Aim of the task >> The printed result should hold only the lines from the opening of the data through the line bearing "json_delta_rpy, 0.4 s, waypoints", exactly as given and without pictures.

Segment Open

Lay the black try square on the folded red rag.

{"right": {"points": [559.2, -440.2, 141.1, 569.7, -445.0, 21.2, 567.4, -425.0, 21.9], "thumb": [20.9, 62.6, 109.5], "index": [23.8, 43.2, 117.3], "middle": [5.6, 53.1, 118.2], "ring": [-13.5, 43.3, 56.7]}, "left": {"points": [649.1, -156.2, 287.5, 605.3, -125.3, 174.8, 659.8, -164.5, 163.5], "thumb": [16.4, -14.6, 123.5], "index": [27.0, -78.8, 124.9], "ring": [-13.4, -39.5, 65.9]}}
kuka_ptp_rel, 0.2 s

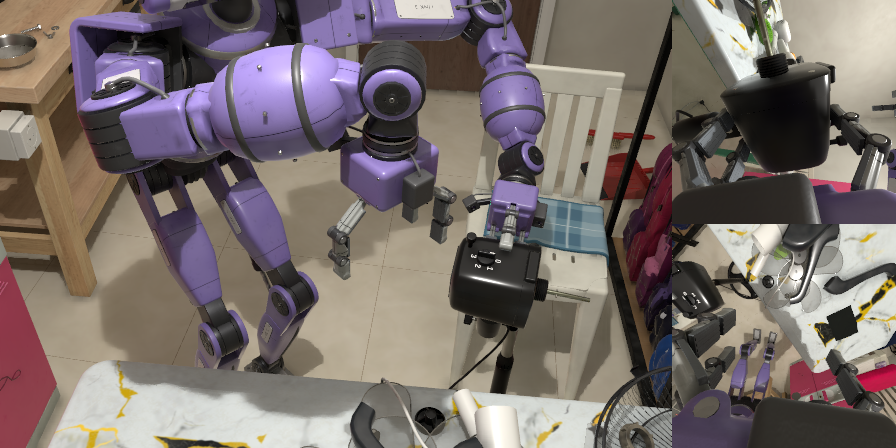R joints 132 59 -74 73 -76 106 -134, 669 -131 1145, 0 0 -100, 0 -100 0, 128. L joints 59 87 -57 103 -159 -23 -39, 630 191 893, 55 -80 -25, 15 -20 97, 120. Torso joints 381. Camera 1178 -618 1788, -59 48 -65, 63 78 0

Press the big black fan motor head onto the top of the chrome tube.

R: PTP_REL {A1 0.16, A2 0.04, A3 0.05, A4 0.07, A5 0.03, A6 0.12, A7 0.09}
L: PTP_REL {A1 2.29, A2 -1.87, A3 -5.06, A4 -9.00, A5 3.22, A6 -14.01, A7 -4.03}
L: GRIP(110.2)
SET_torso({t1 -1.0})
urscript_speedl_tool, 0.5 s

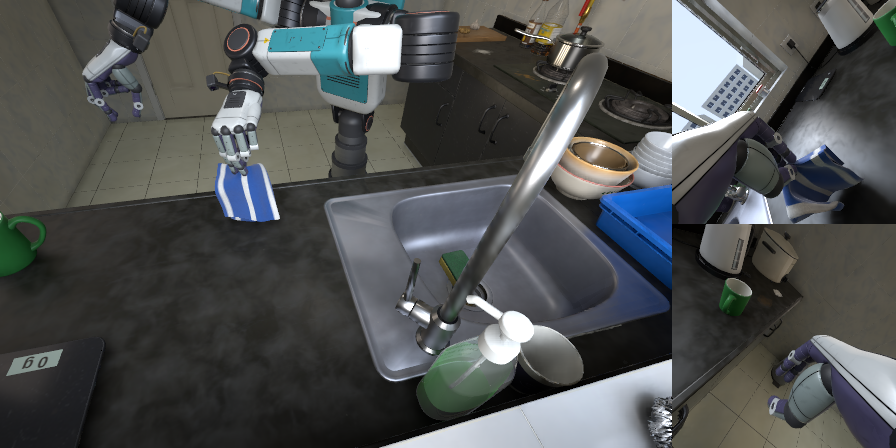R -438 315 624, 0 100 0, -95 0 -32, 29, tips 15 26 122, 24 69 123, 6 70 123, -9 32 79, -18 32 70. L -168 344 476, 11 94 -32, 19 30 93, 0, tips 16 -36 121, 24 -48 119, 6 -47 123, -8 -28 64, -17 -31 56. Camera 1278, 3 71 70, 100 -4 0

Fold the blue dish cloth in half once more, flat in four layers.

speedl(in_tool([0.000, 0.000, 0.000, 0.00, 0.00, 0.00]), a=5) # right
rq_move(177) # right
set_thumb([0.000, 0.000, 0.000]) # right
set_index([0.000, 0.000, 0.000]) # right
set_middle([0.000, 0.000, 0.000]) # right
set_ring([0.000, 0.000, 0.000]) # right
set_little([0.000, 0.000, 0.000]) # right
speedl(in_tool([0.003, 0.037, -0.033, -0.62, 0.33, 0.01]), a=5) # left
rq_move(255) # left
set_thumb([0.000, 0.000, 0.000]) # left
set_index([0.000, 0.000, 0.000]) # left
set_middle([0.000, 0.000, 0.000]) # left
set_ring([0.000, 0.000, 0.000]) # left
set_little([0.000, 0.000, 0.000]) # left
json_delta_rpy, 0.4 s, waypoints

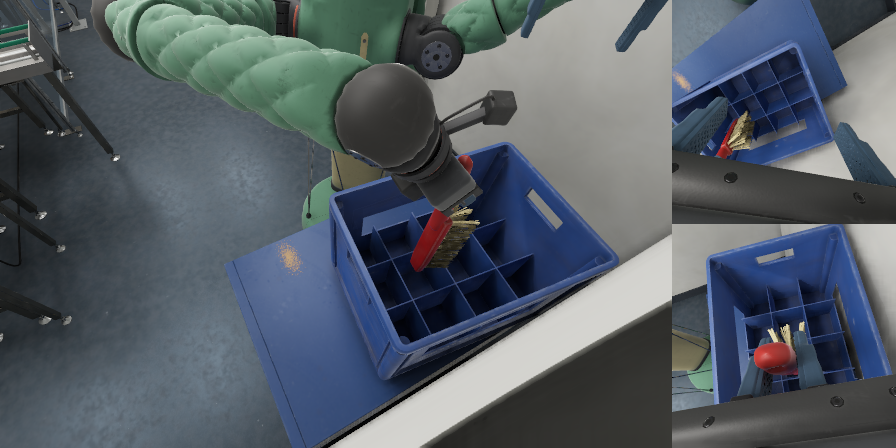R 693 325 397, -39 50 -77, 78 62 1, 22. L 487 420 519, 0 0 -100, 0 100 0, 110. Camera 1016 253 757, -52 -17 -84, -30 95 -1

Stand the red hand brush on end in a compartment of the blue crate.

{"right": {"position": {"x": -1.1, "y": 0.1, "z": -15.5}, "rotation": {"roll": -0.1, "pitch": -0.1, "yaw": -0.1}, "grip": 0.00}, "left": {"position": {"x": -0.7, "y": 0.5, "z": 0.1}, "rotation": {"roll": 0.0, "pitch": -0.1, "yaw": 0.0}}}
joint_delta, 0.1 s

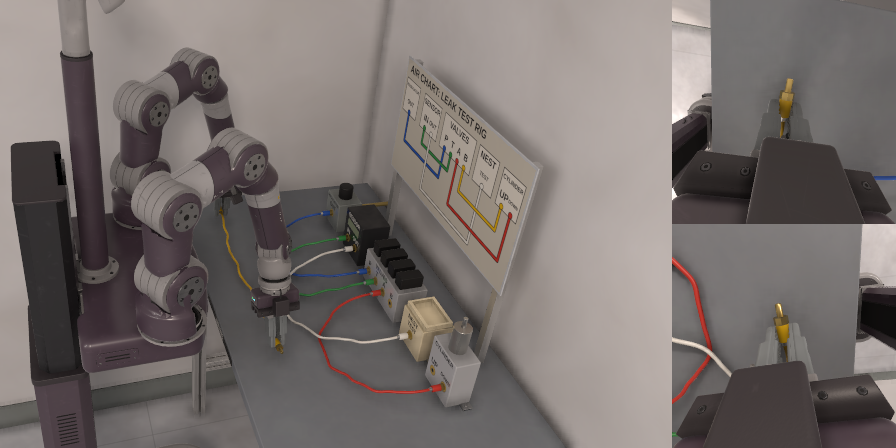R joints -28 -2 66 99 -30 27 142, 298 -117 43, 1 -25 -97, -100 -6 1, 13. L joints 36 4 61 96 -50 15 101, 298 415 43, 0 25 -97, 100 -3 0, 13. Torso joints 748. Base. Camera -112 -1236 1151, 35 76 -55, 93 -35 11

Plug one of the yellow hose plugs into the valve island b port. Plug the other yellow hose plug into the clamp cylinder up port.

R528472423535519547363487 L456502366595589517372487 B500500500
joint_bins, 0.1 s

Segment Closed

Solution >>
Lay the black try square on the folded red rag.

{"right": {"points": [559.2, -440.2, 141.1, 569.7, -445.0, 21.2, 567.4, -425.0, 21.9], "thumb": [20.9, 62.6, 109.5], "index": [23.8, 43.2, 117.3], "middle": [5.6, 53.1, 118.2], "ring": [-13.5, 43.3, 56.7]}, "left": {"points": [649.1, -156.2, 287.5, 605.3, -125.3, 174.8, 659.8, -164.5, 163.5], "thumb": [16.4, -14.6, 123.5], "index": [27.0, -78.8, 124.9], "ring": [-13.4, -39.5, 65.9]}}
kuka_ptp_rel, 0.2 s

R joints 132 59 -74 73 -76 106 -134, 669 -131 1145, 0 0 -100, 0 -100 0, 128. L joints 59 87 -57 103 -159 -23 -39, 630 191 893, 55 -80 -25, 15 -20 97, 120. Torso joints 381. Camera 1178 -618 1788, -59 48 -65, 63 78 0

Press the big black fan motor head onto the top of the chrome tube.

R: PTP_REL {A1 0.16, A2 0.04, A3 0.05, A4 0.07, A5 0.03, A6 0.12, A7 0.09}
L: PTP_REL {A1 2.29, A2 -1.87, A3 -5.06, A4 -9.00, A5 3.22, A6 -14.01, A7 -4.03}
L: GRIP(110.2)
SET_torso({t1 -1.0})
urscript_speedl_tool, 0.5 s

R -438 315 624, 0 100 0, -95 0 -32, 29, tips 15 26 122, 24 69 123, 6 70 123, -9 32 79, -18 32 70. L -168 344 476, 11 94 -32, 19 30 93, 0, tips 16 -36 121, 24 -48 119, 6 -47 123, -8 -28 64, -17 -31 56. Camera 1278, 3 71 70, 100 -4 0

Fold the blue dish cloth in half once more, flat in four layers.

speedl(in_tool([0.000, 0.000, 0.000, 0.00, 0.00, 0.00]), a=5) # right
rq_move(177) # right
set_thumb([0.000, 0.000, 0.000]) # right
set_index([0.000, 0.000, 0.000]) # right
set_middle([0.000, 0.000, 0.000]) # right
set_ring([0.000, 0.000, 0.000]) # right
set_little([0.000, 0.000, 0.000]) # right
speedl(in_tool([0.003, 0.037, -0.033, -0.62, 0.33, 0.01]), a=5) # left
rq_move(255) # left
set_thumb([0.000, 0.000, 0.000]) # left
set_index([0.000, 0.000, 0.000]) # left
set_middle([0.000, 0.000, 0.000]) # left
set_ring([0.000, 0.000, 0.000]) # left
set_little([0.000, 0.000, 0.000]) # left
json_delta_rpy, 0.4 s, waypoints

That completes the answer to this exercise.